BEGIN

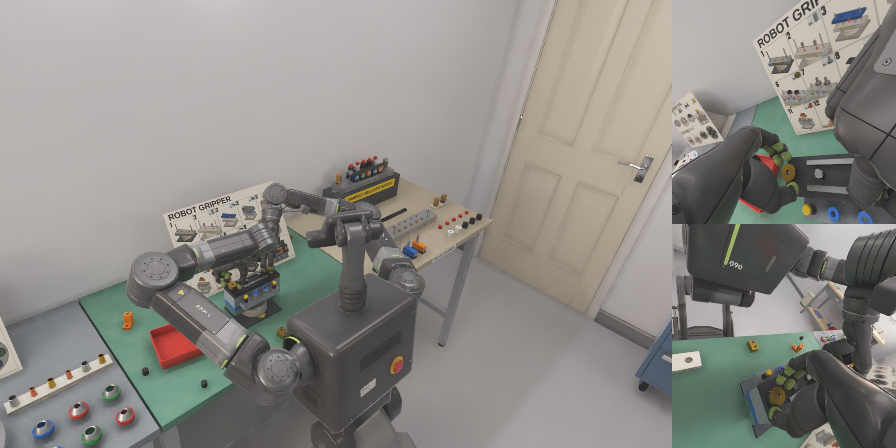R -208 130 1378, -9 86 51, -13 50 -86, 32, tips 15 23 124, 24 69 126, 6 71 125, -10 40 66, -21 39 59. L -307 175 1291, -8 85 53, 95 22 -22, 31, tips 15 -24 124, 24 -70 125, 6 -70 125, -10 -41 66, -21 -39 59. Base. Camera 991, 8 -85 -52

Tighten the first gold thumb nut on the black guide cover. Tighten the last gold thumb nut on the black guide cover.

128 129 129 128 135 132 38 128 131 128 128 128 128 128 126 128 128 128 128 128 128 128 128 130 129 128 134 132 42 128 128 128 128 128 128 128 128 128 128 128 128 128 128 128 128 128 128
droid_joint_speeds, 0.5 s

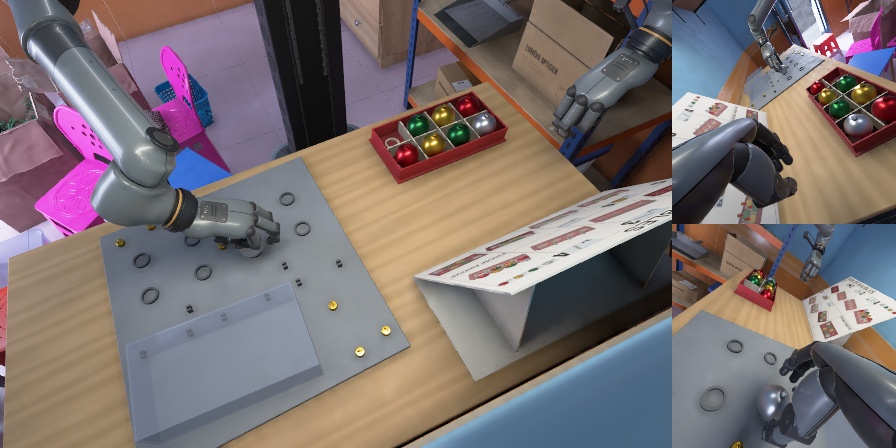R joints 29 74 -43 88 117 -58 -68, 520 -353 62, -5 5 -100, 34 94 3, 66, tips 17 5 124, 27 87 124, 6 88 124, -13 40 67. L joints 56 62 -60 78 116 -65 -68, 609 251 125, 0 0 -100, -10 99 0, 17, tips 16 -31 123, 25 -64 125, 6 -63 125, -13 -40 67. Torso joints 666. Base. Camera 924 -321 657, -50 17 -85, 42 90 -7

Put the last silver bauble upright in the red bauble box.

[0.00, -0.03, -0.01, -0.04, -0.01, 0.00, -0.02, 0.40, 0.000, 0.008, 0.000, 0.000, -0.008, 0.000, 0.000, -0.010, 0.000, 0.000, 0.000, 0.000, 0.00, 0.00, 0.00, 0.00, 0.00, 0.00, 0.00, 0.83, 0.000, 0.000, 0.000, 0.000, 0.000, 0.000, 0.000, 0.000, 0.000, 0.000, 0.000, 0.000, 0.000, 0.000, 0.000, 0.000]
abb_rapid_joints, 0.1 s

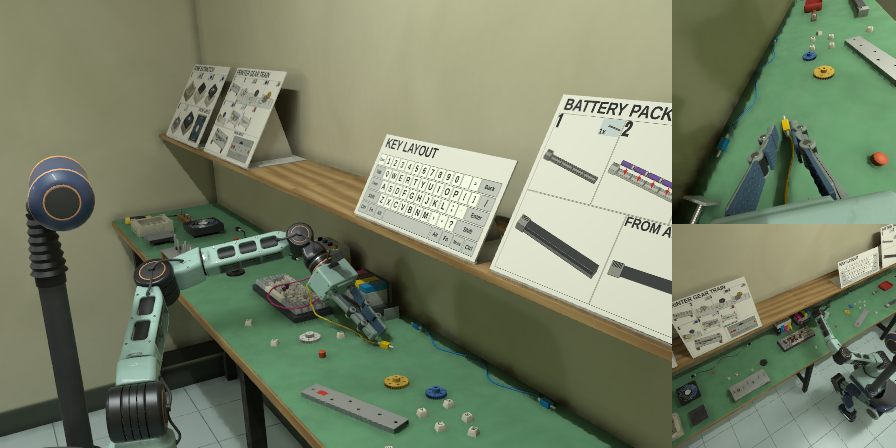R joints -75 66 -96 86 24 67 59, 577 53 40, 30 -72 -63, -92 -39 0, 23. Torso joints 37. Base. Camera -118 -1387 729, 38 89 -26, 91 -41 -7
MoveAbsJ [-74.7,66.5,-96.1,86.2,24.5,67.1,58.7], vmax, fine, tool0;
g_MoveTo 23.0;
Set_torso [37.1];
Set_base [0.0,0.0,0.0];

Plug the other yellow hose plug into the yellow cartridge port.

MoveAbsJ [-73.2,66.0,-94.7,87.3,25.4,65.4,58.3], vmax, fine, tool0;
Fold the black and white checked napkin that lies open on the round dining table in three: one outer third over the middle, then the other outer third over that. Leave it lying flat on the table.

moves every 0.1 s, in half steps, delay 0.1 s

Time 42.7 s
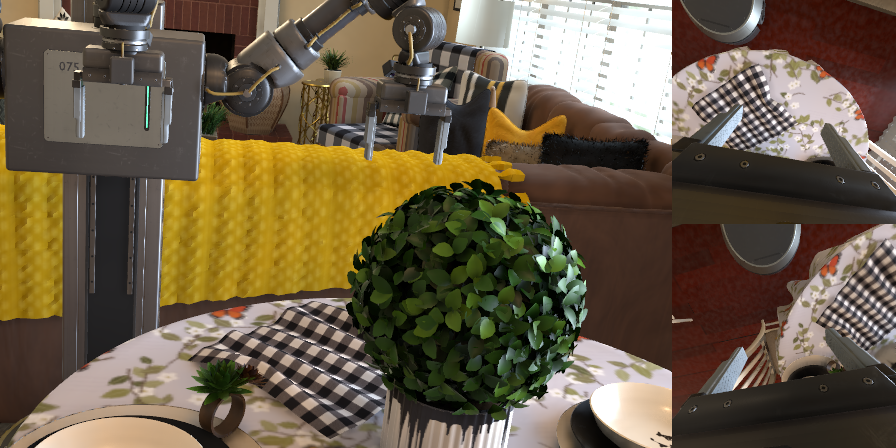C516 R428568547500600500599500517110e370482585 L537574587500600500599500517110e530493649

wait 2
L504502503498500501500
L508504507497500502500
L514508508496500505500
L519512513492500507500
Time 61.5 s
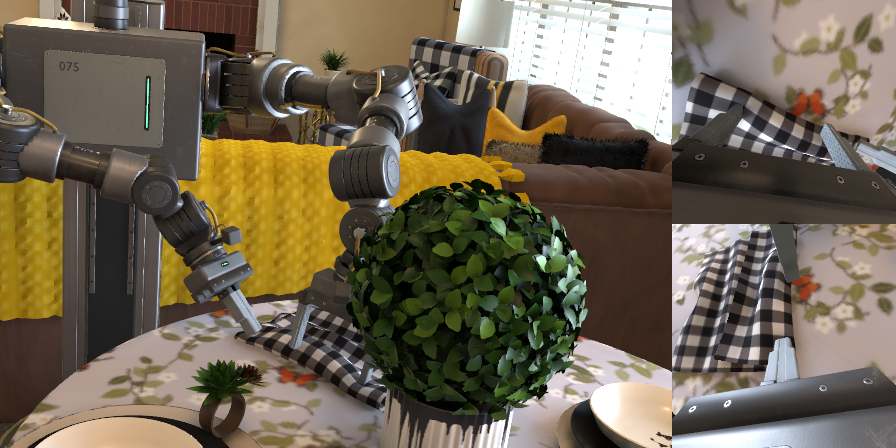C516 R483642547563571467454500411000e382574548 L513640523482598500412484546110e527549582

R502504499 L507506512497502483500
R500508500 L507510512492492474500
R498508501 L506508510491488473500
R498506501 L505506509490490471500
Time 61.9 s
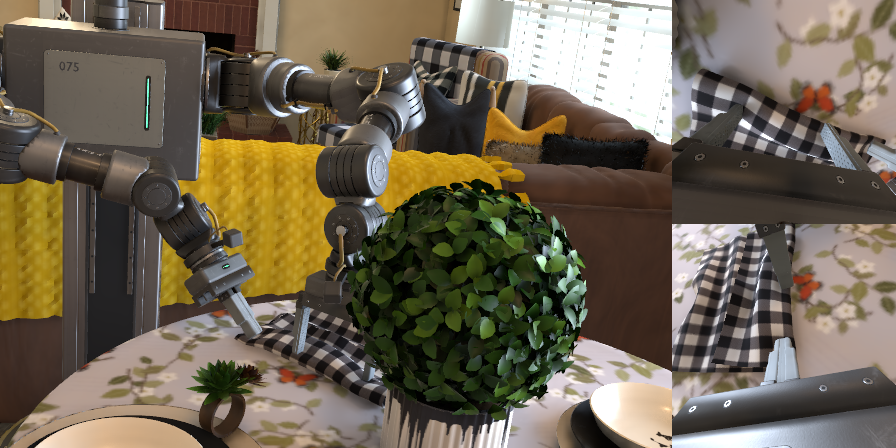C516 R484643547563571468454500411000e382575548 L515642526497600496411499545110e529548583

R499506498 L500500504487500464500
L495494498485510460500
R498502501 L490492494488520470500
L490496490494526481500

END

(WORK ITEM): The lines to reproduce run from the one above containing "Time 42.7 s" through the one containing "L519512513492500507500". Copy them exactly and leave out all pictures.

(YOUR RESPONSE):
Time 42.7 s
C516 R428568547500600500599500517110e370482585 L537574587500600500599500517110e530493649

wait 2
L504502503498500501500
L508504507497500502500
L514508508496500505500
L519512513492500507500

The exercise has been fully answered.